庚敖哼了一声:“孤本不欲于背后论人是非,奈何你识人不清,愚蠢至极,索性提醒你一句,何来如此巧,恰就让他捡了只腿折的幼鹿送来请你医治?此血气相争之世,又何来如此多的谦谦君子?此人分明心机深沉。不过是他觊觎你的几分色相,为博你怜惜,刻意为之罢了!这鹿腿如何断的,还尤未可知。”
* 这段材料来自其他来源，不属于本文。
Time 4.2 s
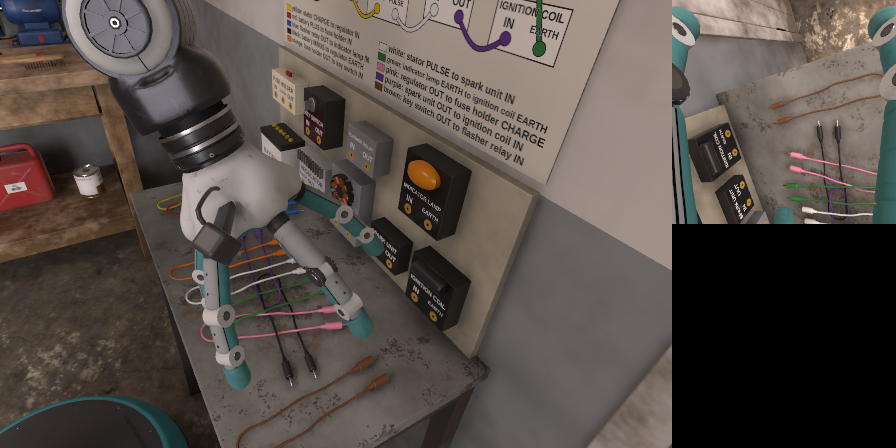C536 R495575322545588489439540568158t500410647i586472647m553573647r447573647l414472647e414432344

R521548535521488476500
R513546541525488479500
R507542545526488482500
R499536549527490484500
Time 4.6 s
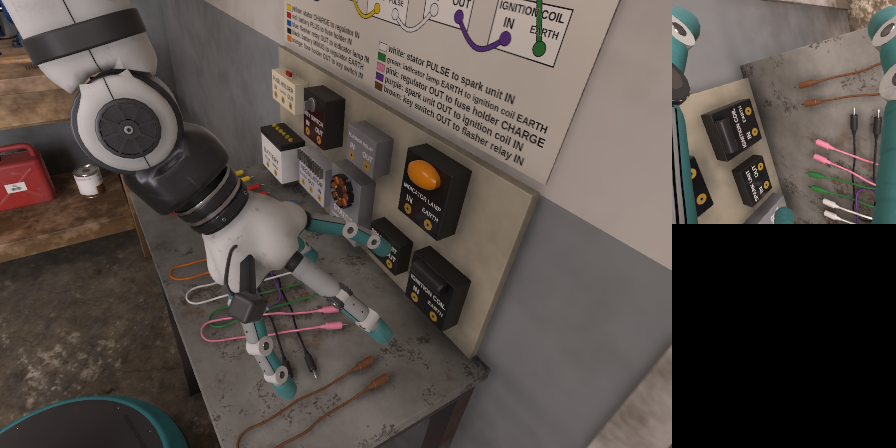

阿玄盯了他片刻,淡淡地道:“旁人如何,我无深交,不敢论断,是否君子,与我更是无干。倒是愚蠢如我,多谢君上教训,我当好生领会。只这幼鹿,既已到了我手,我便要好生照看。它虽扰了君上淫乐之兴,但还请君上勿和一头牲畜一般见识。”
庚敖神色一滞,也不知是因她话中所指的“淫乐之兴”还是别的。
片刻后,终于扬了扬眉,目露阴沉之色:“你言孤与牲畜一般见识?”
阿玄道:“怎敢,此君上之言,非我原话。”
庚敖似是恼了,在她边上来回走了几步,忽停下,点头冷笑:“孤知你对孤从前误杀白鹿之事至今耿耿于怀!只是孤难道未曾与你言,当时并不知晓那畜生为怀胎母鹿吗?何以事过境迁如此之久,你依旧对孤记恨在心?”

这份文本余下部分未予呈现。